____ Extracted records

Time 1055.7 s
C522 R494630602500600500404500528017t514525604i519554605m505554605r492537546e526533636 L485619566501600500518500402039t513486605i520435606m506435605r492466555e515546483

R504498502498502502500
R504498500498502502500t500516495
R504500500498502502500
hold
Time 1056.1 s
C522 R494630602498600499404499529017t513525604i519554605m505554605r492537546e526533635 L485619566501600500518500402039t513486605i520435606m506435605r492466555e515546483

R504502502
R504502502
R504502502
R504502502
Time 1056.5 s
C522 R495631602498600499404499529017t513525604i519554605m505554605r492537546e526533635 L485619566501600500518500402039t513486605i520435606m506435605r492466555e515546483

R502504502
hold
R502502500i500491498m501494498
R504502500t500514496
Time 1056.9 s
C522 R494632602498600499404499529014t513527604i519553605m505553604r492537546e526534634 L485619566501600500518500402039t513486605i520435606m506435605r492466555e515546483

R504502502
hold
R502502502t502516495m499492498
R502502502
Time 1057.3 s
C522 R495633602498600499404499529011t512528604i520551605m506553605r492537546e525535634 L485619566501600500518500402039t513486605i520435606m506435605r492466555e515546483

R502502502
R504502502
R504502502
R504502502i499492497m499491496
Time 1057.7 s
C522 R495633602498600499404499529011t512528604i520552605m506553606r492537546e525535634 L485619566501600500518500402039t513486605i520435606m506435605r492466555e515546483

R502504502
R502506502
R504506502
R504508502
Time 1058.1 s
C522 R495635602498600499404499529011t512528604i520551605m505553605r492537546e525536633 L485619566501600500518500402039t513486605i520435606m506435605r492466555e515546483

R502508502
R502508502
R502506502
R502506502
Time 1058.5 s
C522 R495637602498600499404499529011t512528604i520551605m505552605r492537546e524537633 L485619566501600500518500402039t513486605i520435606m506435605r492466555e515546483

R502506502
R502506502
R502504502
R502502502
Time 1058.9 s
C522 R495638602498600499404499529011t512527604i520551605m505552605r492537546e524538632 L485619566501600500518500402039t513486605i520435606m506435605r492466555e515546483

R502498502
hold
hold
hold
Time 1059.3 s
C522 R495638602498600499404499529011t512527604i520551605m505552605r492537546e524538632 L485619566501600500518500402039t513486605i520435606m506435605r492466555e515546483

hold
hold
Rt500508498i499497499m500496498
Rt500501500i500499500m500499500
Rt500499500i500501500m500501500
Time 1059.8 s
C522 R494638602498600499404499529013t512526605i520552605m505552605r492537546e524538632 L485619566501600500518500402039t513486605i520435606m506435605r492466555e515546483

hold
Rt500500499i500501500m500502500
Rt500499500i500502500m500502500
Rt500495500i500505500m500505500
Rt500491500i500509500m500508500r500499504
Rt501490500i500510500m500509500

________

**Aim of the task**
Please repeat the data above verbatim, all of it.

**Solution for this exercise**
Time 1055.7 s
C522 R494630602500600500404500528017t514525604i519554605m505554605r492537546e526533636 L485619566501600500518500402039t513486605i520435606m506435605r492466555e515546483

R504498502498502502500
R504498500498502502500t500516495
R504500500498502502500
hold
Time 1056.1 s
C522 R494630602498600499404499529017t513525604i519554605m505554605r492537546e526533635 L485619566501600500518500402039t513486605i520435606m506435605r492466555e515546483

R504502502
R504502502
R504502502
R504502502
Time 1056.5 s
C522 R495631602498600499404499529017t513525604i519554605m505554605r492537546e526533635 L485619566501600500518500402039t513486605i520435606m506435605r492466555e515546483

R502504502
hold
R502502500i500491498m501494498
R504502500t500514496
Time 1056.9 s
C522 R494632602498600499404499529014t513527604i519553605m505553604r492537546e526534634 L485619566501600500518500402039t513486605i520435606m506435605r492466555e515546483

R504502502
hold
R502502502t502516495m499492498
R502502502
Time 1057.3 s
C522 R495633602498600499404499529011t512528604i520551605m506553605r492537546e525535634 L485619566501600500518500402039t513486605i520435606m506435605r492466555e515546483

R502502502
R504502502
R504502502
R504502502i499492497m499491496
Time 1057.7 s
C522 R495633602498600499404499529011t512528604i520552605m506553606r492537546e525535634 L485619566501600500518500402039t513486605i520435606m506435605r492466555e515546483

R502504502
R502506502
R504506502
R504508502
Time 1058.1 s
C522 R495635602498600499404499529011t512528604i520551605m505553605r492537546e525536633 L485619566501600500518500402039t513486605i520435606m506435605r492466555e515546483

R502508502
R502508502
R502506502
R502506502
Time 1058.5 s
C522 R495637602498600499404499529011t512528604i520551605m505552605r492537546e524537633 L485619566501600500518500402039t513486605i520435606m506435605r492466555e515546483

R502506502
R502506502
R502504502
R502502502
Time 1058.9 s
C522 R495638602498600499404499529011t512527604i520551605m505552605r492537546e524538632 L485619566501600500518500402039t513486605i520435606m506435605r492466555e515546483

R502498502
hold
hold
hold
Time 1059.3 s
C522 R495638602498600499404499529011t512527604i520551605m505552605r492537546e524538632 L485619566501600500518500402039t513486605i520435606m506435605r492466555e515546483

hold
hold
Rt500508498i499497499m500496498
Rt500501500i500499500m500499500
Rt500499500i500501500m500501500
Time 1059.8 s
C522 R494638602498600499404499529013t512526605i520552605m505552605r492537546e524538632 L485619566501600500518500402039t513486605i520435606m506435605r492466555e515546483

hold
Rt500500499i500501500m500502500
Rt500499500i500502500m500502500
Rt500495500i500505500m500505500
Rt500491500i500509500m500508500r500499504
Rt501490500i500510500m500509500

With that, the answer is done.